火山灰の分析には、そうした研究者の経験知が欠かせない部分があるんです。

富士山はまだ若い!火山の一生ってどうなっているの?

―― ここまで噴火した後の火山の調査についてはお話を伺いましたが、噴火前の火山の調査というのも行われているんですよね。

石塚:はい、それが私たちの通常業務です。緊急時だけでなく、平常時から火山の状態を調べています。

例えば富士山も、どの時代にどんな噴火があったのか、どこでどういう噴火をしたのかを解明するために、山全体をフィールドワークして、噴火の痕跡を探しています。

―― 調査の仕方は、火山ごとに違うものなんですか?

石塚:火山や対象によって臨機応変に変えていきます。研究者の関心によっても調査の仕方は変わってきます。

ただ共通しているのは、過去の噴火履歴を丁寧に追っていくことですね。噴火の時期や場所、噴火様式などを特定していく地道な作業が基本にあります。

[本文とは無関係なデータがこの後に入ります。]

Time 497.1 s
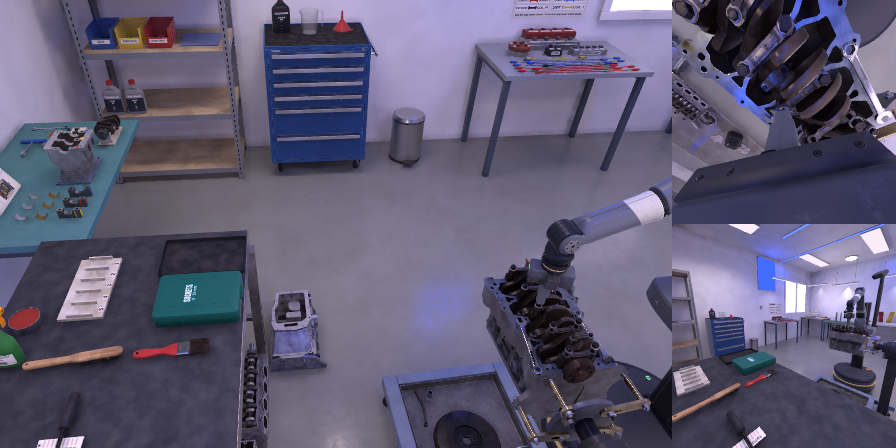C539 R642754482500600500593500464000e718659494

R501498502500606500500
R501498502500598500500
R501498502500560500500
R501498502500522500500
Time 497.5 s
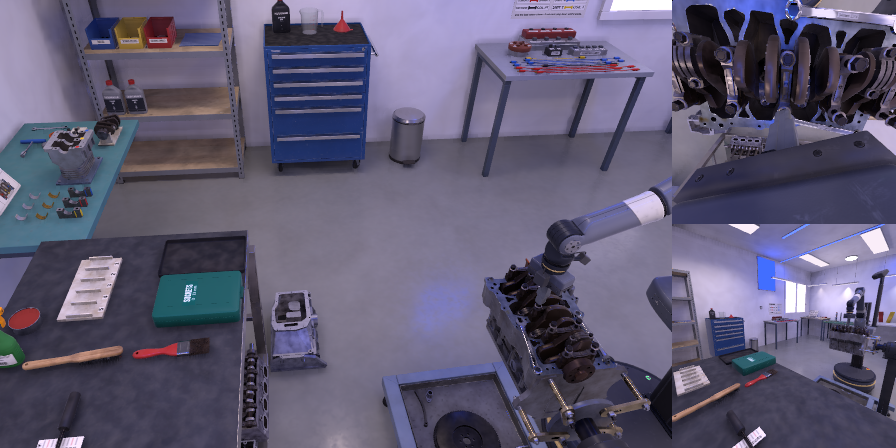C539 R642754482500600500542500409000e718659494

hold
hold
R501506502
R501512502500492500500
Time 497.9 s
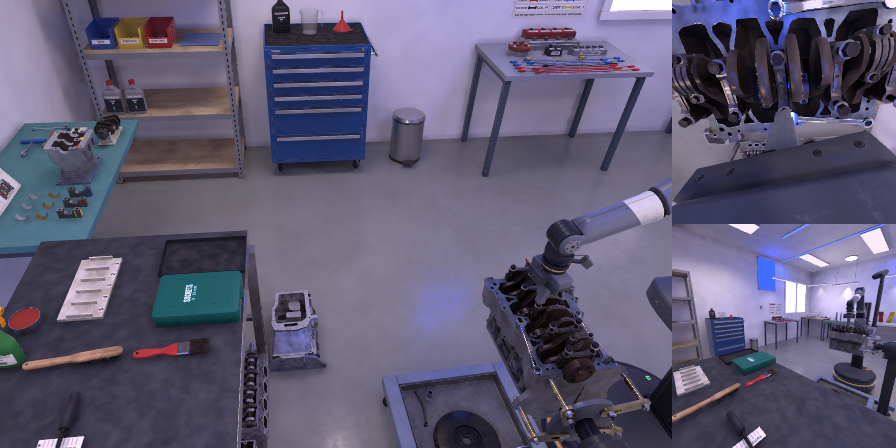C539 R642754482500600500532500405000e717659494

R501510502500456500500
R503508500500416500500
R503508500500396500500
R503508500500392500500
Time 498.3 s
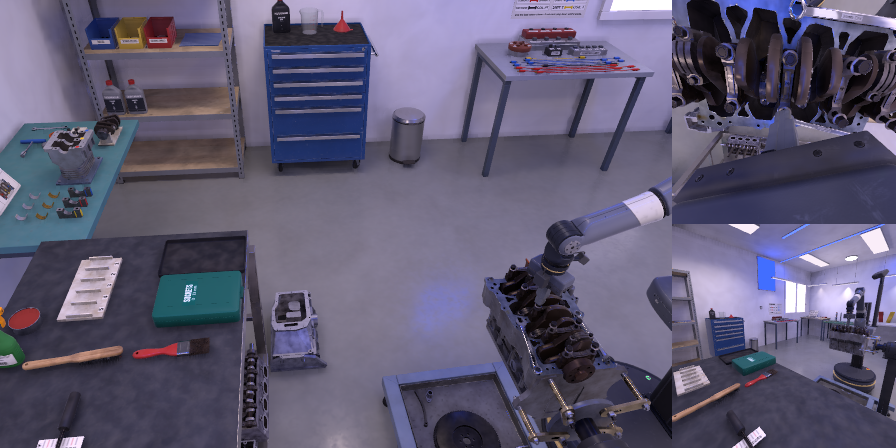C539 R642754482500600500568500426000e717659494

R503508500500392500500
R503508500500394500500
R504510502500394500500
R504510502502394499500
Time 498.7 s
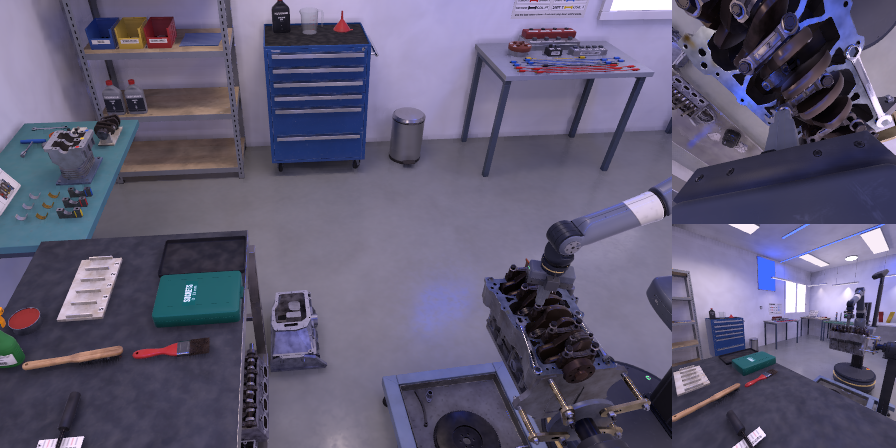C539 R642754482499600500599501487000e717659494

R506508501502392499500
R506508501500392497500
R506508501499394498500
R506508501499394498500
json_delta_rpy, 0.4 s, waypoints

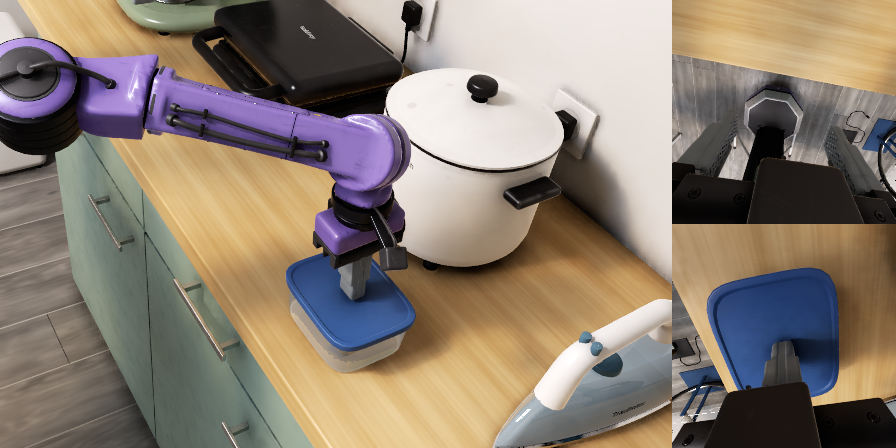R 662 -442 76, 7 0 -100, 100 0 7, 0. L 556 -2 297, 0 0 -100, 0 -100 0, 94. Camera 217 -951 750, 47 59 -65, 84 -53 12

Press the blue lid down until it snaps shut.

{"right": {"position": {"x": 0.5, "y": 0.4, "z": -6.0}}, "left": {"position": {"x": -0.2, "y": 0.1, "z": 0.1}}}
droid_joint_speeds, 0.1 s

―― 過去の噴火の歴史を紐解くことで、どんなことがわかるんでしょう? 将来の噴火予測にも役立つのでしょうか。

石塚:まさにその通りです。過去の噴火の記録は、将来の活動を予測する上で欠かせません。

でも研究の原点は「なぜこの山ができたのか」という素朴な疑問なんです。知的好奇心を満たすことが出発点で、それを将来予測につなげていく。

若い頃は予測よりも、山の成り立ちそのものに興味があったんですが、年を重ねるにつれ、火山と社会との関わりを意識するようになりました。防災の重要性を認識し、そのために研究をしているという思いが強くなってきましたね。

―― 火山の状態というと、よく活火山とか休火山、死火山みたいな言葉を聞きますが、これってどういう状態と理解すればいいんですか?

石塚:活火山とか休火山、死火山という言葉は、以前は使われていましたが、今は活火山か、そうでない、という分類になっています。

火山の寿命は数十万年と考えられていて、どの段階にあるのか、どういう活動をしているのかは、火山学の大きなテーマです。